Using this utility, we can now use this type to ensure that variables stored in the coroutine-state are destroyed when an exception is thrown.

Let's also use this class to call the destructors of the existing varibles so that it also calls their destructors when they naturally go out of scope.

void __g_resume(__coroutine_state* s) {
    auto* state = static_cast<__g_state*>(s);

    std::coroutine_handle<void> coro_to_resume;

    try {
        switch (state->__suspend_point) {
        case 0: goto suspend_point_0;
        case 1: goto suspend_point_1; // <-- add new jump-table entry
        default: std::unreachable();
        }

suspend_point_0:
        {
            destructor_guard tmp1_dtor{state->__tmp1};
            state->__tmp1.get().await_resume();
        }

        //  int fx = co_await f(x);
        {
            state->__tmp2.construct_from([&] {
                return f(state->x);
            });
            destructor_guard tmp2_dtor{state->__tmp2};

            state->__tmp3.construct_from([&] {
                return static_cast<task&&>(state->__tmp2.get()).operator co_await();
            });
            destructor_guard tmp3_dtor{state->__tmp3};

            if (!state->__tmp3.get().await_ready()) {
                state->__suspend_point = 1;

                coro_to_resume = state->__tmp3.get().await_suspend(
                    std::coroutine_handle<__g_promise_t>::from_promise(state->__promise));

                // A coroutine suspends without exiting scopes.
                // So cancel the destructor-guards.
                tmp3_dtor.cancel();
                tmp2_dtor.cancel();

                goto resume_coro;
            }

            // Don't exit the scope here.
            //
            // We can't 'goto' a label that enters the scope of a variable with a
            // non-trivial destructor. So we have to exit the scope of the destructor
            // guards here without calling the destructors and then recreate them after
            // the `suspend_point_1` label.
            tmp3_dtor.cancel();
            tmp2_dtor.cancel();
        }

suspend_point_1:
        int fx = [&]() -> decltype(auto) {
            destructor_guard tmp2_dtor{state->__tmp2};
            destructor_guard tmp3_dtor{state->__tmp3};
            return state->__tmp3.get().await_resume();
        }();

        // TODO: Implement
        //  co_return fx * fx;
    } catch (...) {
        state->__promise.unhandled_exception();
        goto final_suspend;
    }

final_suspend:
    // TODO: Implement
    // co_await promise.final_suspend();

resume_coro:
    coro_to_resume.resume();
    return;
}

Now our coroutine body will now destroy local variables correctly in the presence of any exceptions and will correctly call promise.unhandled_exception() if those exceptions propagate out of the coroutine body.

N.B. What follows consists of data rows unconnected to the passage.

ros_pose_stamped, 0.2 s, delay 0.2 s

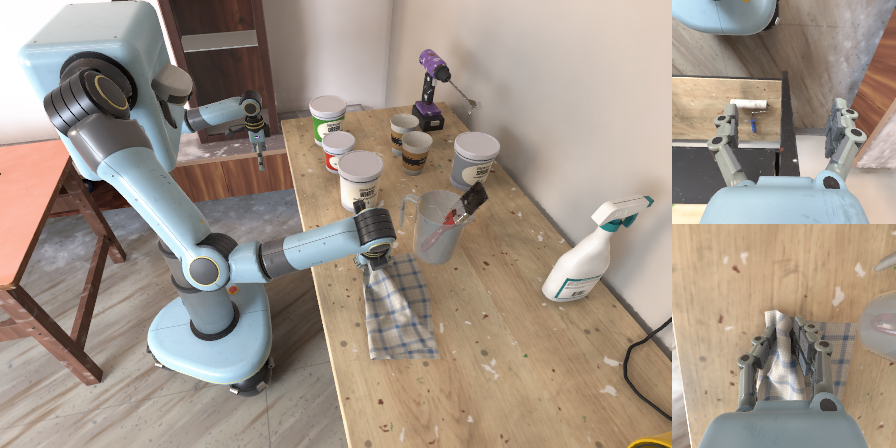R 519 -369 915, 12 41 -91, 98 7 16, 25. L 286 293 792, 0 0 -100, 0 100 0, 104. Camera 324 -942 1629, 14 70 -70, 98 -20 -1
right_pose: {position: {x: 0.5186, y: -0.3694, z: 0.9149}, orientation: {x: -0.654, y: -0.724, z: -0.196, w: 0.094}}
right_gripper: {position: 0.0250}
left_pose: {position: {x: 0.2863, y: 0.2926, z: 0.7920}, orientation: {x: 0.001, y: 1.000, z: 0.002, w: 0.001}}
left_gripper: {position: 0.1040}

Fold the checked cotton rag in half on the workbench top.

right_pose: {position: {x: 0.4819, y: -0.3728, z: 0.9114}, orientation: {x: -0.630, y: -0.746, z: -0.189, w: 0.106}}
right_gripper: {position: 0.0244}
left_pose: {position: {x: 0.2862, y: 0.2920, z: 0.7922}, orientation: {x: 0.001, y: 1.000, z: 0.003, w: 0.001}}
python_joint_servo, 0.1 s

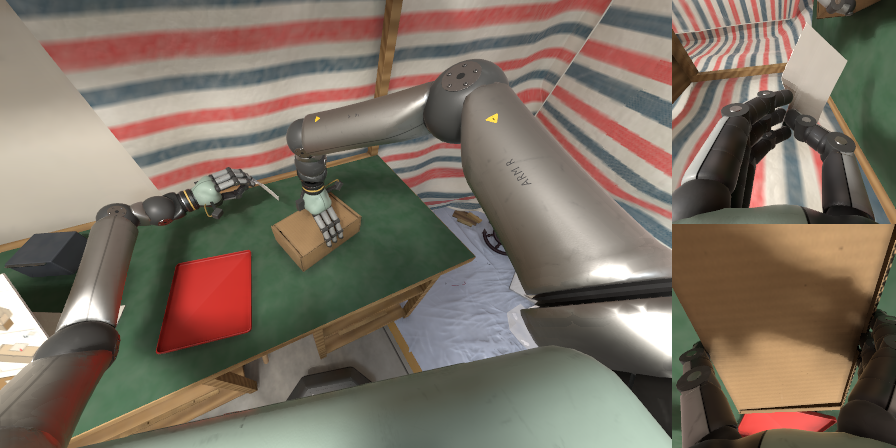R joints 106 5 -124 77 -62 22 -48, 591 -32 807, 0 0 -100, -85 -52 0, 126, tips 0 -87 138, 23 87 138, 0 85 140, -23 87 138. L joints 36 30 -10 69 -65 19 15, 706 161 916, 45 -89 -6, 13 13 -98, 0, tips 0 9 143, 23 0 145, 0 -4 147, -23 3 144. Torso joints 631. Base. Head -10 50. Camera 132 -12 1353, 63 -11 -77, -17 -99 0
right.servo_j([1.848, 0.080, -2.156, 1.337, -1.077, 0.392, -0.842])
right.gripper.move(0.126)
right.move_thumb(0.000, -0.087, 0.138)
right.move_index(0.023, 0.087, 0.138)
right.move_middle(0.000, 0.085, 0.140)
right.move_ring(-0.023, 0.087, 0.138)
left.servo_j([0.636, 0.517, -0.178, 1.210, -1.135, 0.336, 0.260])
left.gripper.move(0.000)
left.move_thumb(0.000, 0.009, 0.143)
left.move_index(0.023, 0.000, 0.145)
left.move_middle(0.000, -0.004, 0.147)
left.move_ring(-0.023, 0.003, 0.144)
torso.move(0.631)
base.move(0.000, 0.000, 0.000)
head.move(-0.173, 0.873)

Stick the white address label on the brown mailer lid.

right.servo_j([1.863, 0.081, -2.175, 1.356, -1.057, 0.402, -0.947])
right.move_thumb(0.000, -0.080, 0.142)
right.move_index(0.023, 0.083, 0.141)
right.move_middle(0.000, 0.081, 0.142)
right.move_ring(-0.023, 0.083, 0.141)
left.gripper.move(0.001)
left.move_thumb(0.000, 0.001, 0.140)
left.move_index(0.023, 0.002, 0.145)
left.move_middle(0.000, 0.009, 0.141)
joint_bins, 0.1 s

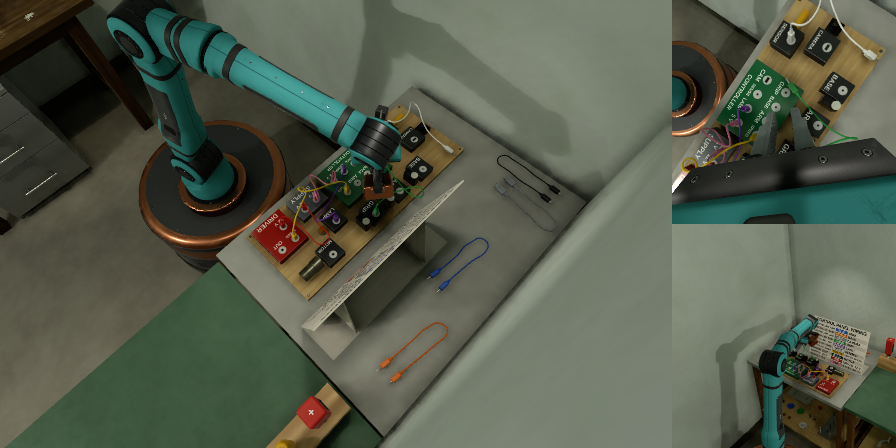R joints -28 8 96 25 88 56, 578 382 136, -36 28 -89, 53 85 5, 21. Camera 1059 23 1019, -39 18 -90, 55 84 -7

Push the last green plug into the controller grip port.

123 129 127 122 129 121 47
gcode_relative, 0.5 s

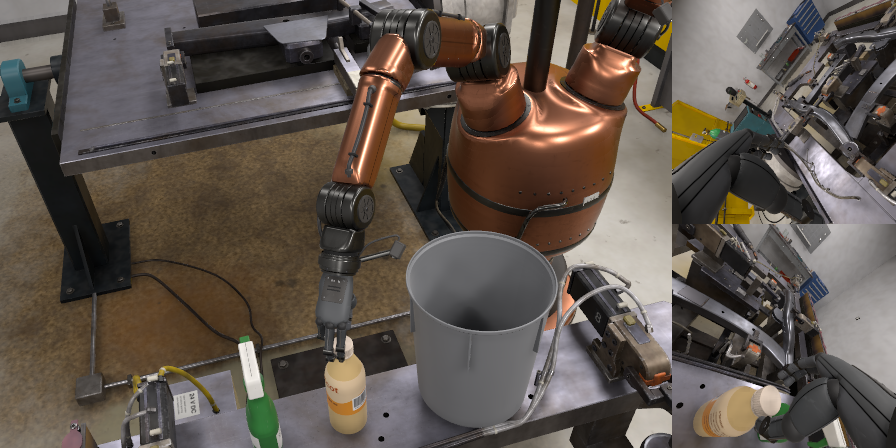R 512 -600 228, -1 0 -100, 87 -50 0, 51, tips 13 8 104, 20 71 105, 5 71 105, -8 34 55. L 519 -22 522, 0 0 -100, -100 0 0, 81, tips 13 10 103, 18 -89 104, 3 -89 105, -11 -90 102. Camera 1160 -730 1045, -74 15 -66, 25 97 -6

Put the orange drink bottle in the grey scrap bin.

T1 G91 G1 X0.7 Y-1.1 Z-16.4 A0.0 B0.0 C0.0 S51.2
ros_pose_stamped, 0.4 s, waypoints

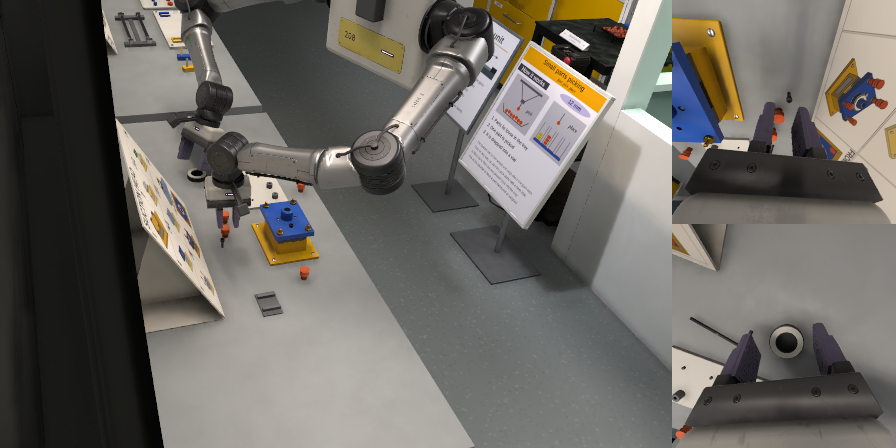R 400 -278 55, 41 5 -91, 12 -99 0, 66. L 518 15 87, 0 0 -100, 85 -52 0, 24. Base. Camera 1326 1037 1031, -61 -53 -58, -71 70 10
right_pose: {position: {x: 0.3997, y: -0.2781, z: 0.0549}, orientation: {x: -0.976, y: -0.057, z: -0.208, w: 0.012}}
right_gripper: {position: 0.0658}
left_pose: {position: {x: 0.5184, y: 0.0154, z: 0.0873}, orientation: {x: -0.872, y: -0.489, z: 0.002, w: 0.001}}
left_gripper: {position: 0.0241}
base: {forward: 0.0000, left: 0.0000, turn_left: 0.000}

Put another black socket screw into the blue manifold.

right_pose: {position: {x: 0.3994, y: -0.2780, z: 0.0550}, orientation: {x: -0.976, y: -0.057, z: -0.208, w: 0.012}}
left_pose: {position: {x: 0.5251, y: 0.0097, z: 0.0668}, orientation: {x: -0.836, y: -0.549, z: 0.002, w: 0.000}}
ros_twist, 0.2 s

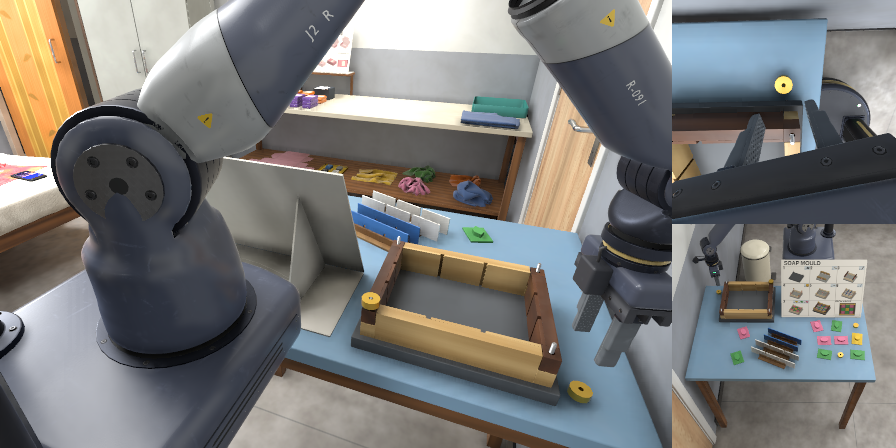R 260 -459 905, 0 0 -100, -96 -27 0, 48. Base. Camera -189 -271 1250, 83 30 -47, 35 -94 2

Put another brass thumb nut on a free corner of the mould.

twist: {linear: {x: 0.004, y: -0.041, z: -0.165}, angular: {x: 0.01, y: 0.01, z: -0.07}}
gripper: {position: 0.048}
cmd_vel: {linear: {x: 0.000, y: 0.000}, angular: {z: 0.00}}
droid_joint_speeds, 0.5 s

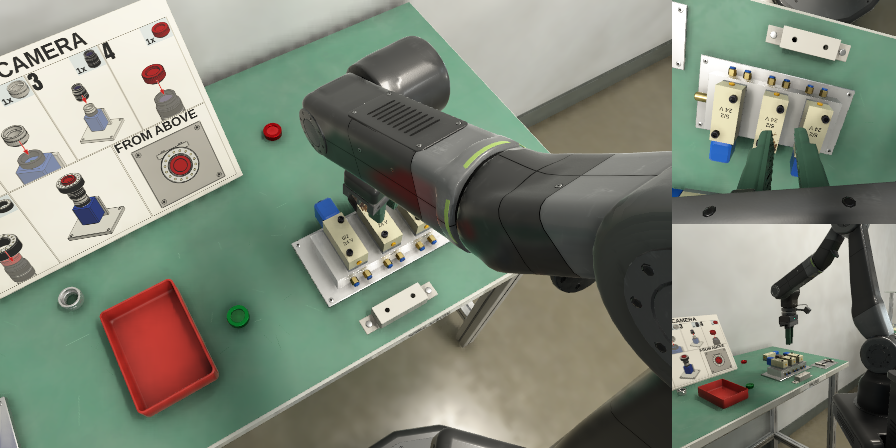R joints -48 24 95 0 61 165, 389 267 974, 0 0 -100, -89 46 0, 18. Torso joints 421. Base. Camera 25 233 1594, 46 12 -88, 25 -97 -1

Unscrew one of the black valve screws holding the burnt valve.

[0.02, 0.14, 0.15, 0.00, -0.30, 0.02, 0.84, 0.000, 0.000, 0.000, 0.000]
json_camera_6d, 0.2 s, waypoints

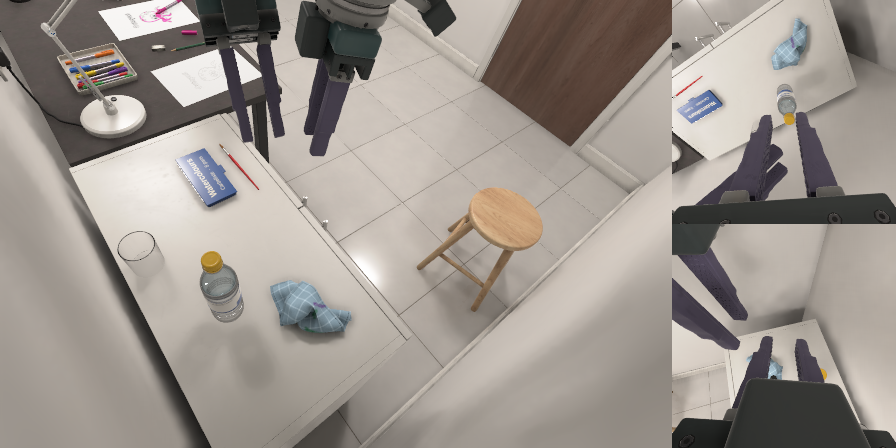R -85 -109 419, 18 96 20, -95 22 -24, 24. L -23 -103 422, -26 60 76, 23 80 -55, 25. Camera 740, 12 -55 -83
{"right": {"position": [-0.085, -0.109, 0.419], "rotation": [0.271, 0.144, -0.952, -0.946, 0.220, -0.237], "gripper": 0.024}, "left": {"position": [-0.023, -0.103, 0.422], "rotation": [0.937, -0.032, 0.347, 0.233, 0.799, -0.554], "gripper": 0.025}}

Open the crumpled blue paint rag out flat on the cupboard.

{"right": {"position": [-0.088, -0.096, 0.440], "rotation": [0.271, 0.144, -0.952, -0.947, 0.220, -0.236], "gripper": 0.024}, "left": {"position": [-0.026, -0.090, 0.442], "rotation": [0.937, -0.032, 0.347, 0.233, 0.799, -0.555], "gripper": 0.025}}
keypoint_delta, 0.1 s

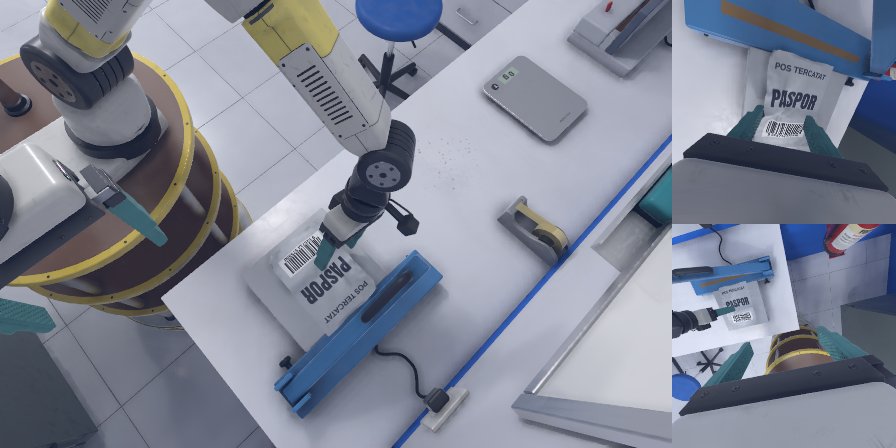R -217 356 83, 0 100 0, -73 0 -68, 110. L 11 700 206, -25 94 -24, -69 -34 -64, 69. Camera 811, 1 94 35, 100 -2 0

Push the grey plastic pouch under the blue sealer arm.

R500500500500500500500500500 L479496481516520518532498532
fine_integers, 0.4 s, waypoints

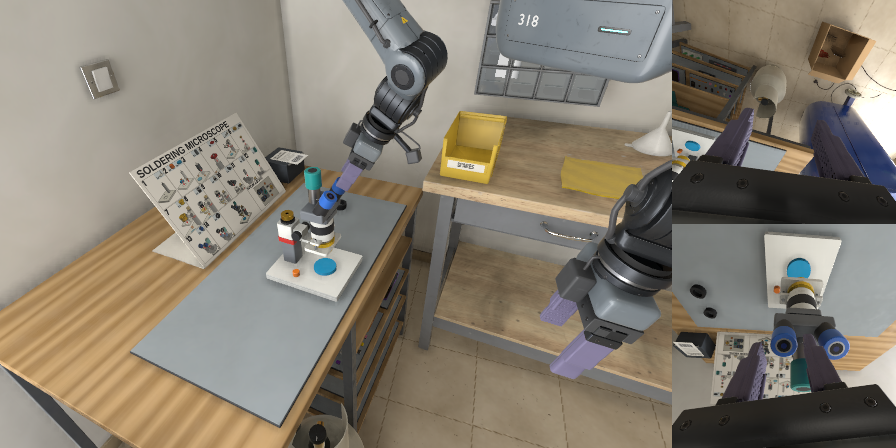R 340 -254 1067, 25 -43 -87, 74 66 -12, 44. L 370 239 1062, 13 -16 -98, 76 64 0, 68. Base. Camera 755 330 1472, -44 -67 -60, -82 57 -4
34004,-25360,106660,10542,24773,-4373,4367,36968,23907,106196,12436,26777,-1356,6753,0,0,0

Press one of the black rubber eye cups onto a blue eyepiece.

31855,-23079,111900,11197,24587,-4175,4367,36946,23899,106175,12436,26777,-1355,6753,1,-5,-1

It's worth noting here that there can also be special handling needed for the case where the promise.unhandled_exception() method itself exits with an exception (e.g. if it rethrows the current exception).

In this case, the coroutine would need to catch the exception, mark the coroutine as suspended at a final-suspend-point, and then rethrow the exception.

For example: The __g_resume() function's catch-block would need to look like this:

try {
  // ...
} catch (...) {
    try {
        state->__promise.unhandled_exception();
    } catch (...) {
        state->__suspend_point = 2;
        state->__resume = nullptr; // mark as final-suspend-point
        throw;
    }
}

and we'd need to add an extra entry to the __g_destroy function's jump table:

switch (state->__suspend_point) {
case 0: goto suspend_point_0;
case 1: goto suspend_point_1;
case 2: goto destroy_state; // no variables in scope that need to be destroyed
                            // just destroy the coroutine-state object.
}

Note that in this case, the final-suspend-point is not necessarily the same suspend-point as the final-suspend-point as the co_await promise.final_suspend() suspend-point.

This is because the promise.final_suspend() suspend-point will often have some extra temporary objects related to the co_await expression which need to be destroyed when coroutine_handle::destroy() is called. Whereas, if promise.unhandled_exception() exits with an exception then those temporary objects will not exist and so won't need to be destroyed by coroutine_handle::destroy().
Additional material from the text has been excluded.